4. Future improvements in this space
Ordered roughly by how directly they attack the measured bottleneck (bandwidth-bound decode):
| Lever | Idea | Status for PLaMo |
|---|---|---|
| Continuous batching | Amortize weight reads across users | Works for PLaMo 3 (~5×); hybrid capped at 5 seqs by the crash above — fixing it is the cheapest win |
| Lower-bit quantization | Fewer bytes per weight read = proportionally faster decode | Q4 ≈ 2× over Q8 in principle; for PLaMo 2 requires the ssm_out exemption we documented (study 1; llama.cpp#24501) |
| Speculative decoding | Verify k drafted tokens in one weight-read | Measured in study 1 (on llama.cpp): lossless but unprofitable for the hybrid (SSM checkpoint overhead).

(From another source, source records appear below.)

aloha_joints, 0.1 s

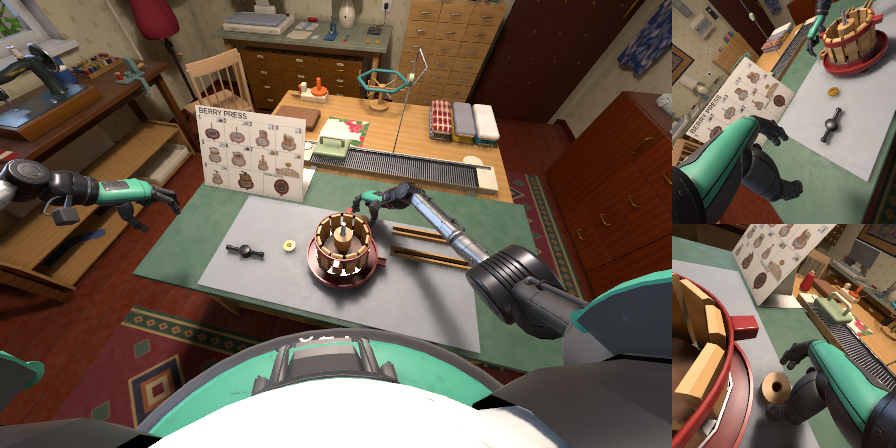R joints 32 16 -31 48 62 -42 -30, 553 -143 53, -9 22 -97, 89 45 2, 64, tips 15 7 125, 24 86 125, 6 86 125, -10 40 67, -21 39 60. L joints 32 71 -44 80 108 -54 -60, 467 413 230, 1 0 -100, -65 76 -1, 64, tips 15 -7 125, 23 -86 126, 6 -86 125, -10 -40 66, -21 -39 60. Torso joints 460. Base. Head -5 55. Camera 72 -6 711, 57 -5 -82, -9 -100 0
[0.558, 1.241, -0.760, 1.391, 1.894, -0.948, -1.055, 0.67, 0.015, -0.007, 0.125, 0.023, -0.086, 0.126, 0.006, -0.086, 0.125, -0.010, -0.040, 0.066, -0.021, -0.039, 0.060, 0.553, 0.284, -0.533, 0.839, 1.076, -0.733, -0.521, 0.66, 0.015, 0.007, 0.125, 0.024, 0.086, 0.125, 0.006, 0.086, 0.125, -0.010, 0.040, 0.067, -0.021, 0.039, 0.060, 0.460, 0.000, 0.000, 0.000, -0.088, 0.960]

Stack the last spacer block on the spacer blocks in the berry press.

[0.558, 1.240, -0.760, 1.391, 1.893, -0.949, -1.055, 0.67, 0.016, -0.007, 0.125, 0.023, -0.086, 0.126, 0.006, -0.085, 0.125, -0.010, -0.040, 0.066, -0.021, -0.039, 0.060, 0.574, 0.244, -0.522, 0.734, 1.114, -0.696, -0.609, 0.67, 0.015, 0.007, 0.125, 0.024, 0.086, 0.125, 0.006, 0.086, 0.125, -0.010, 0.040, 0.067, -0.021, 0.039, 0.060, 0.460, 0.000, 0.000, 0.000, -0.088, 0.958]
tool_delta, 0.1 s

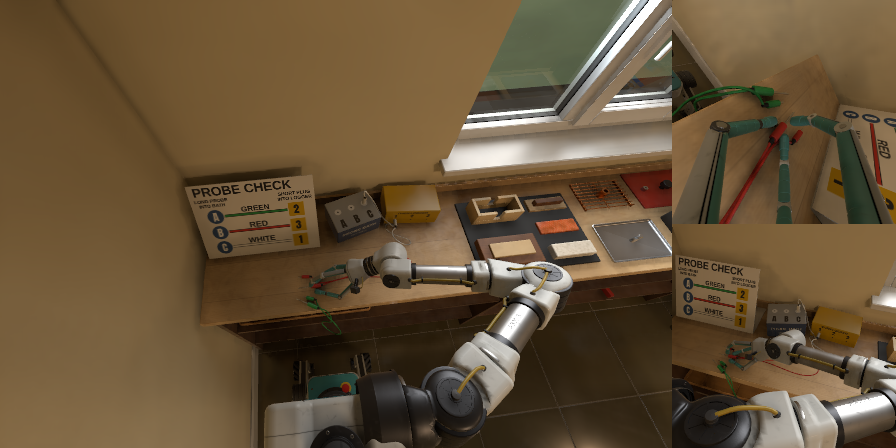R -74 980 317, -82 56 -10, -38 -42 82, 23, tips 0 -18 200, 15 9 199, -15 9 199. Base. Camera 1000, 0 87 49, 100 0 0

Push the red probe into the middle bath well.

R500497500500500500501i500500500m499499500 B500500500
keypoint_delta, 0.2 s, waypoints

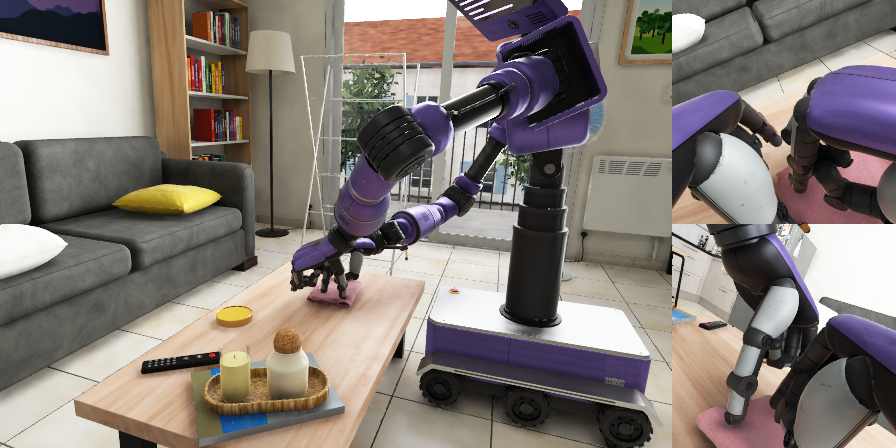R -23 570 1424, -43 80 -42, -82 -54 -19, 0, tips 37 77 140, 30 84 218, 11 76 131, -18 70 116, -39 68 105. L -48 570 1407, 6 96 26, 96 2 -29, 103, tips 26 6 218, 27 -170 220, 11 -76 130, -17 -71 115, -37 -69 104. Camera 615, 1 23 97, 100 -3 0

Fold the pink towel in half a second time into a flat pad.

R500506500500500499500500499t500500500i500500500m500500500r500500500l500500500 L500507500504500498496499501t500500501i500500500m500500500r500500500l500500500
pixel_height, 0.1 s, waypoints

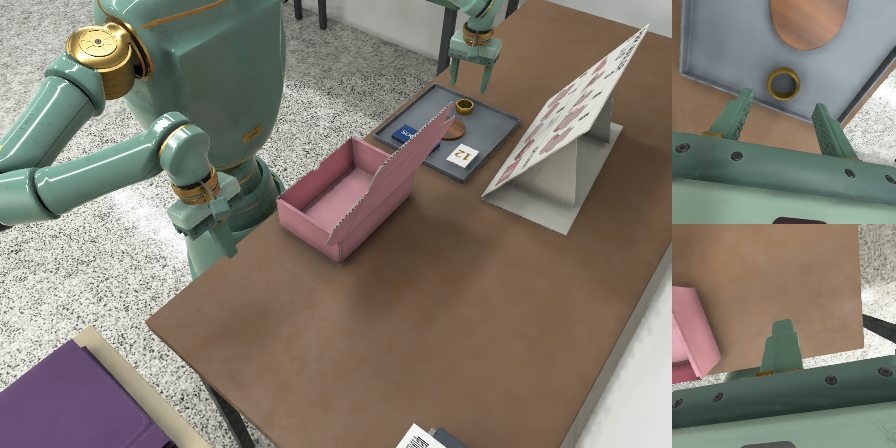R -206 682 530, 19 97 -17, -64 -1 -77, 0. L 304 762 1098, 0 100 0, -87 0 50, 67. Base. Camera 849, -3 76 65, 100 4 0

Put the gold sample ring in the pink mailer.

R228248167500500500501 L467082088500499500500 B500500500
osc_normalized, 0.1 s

The same rollback now exists in llama.cpp, vLLM and SGLang (conditionally) — but the open win is self-drafting on attention-only PLaMo 3, which avoids the rollback tax entirely |
| MTP / EAGLE heads | Self-drafting without a separate model | No public head exists for any PLaMo; PLaMo 3's vocabulary suggests PFN has internal scaffolding (study 2) |
| Chunked prefill | Interleave prefill chunks with decode steps to protect latency under load | Supported by llama.cpp/vLLM; PFN reported ~3–10% gains in their vLLM meetup talk |
| P/D disaggregation | Separate prefill and decode onto different hardware pools | Server-scale only — and notably unavailable for SSM models in vLLM (state can't be transferred like KV cache): a third place the hybrid architecture taxes deployment |
The through-line of all three studies: Samba-style hybrids buy training-time and
long-context efficiency, but on today's inference stacks they pay three measured deployment taxes —
speculative-decoding rollback overhead (study 1), quantization fragility of ssm_out (study 1),
and a batching ceiling (this study). PLaMo 3's return to full attention avoids all three. Quantifying that
trade-off is exactly the work of inference optimization.